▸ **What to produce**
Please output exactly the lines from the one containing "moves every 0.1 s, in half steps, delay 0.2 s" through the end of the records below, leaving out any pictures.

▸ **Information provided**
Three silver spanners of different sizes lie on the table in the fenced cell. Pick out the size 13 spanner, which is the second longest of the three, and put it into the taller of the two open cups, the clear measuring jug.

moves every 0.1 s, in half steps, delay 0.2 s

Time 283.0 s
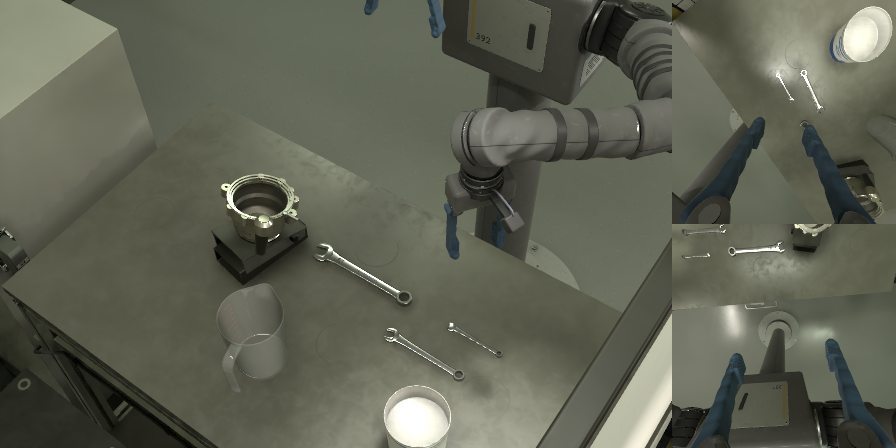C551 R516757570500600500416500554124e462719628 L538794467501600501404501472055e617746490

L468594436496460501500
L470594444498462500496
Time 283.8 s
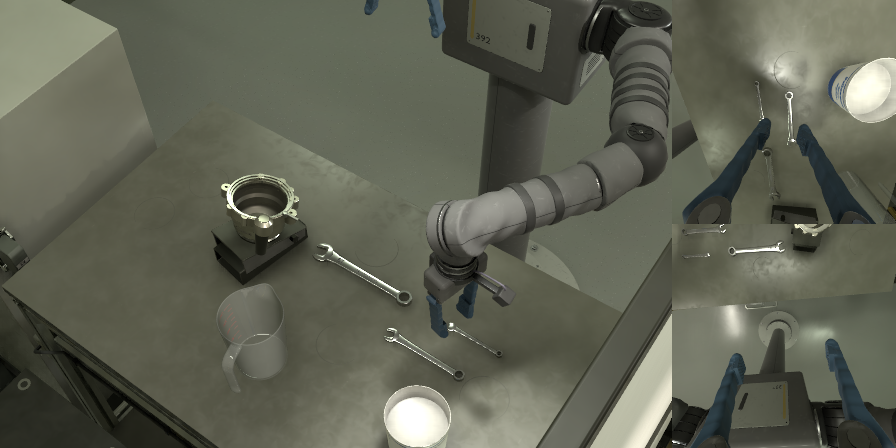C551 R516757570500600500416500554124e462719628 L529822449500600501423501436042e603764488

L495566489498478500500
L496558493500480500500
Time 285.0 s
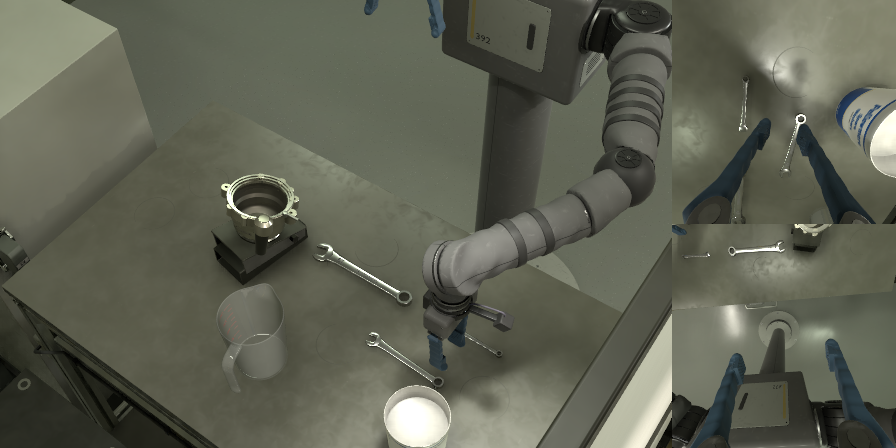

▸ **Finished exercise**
moves every 0.1 s, in half steps, delay 0.2 s

Time 283.0 s
C551 R516757570500600500416500554124e462719628 L538794467501600501404501472055e617746490

L468594436496460501500
L470594444498462500496
Time 283.8 s
C551 R516757570500600500416500554124e462719628 L529822449500600501423501436042e603764488

L495566489498478500500
L496558493500480500500
Time 285.0 s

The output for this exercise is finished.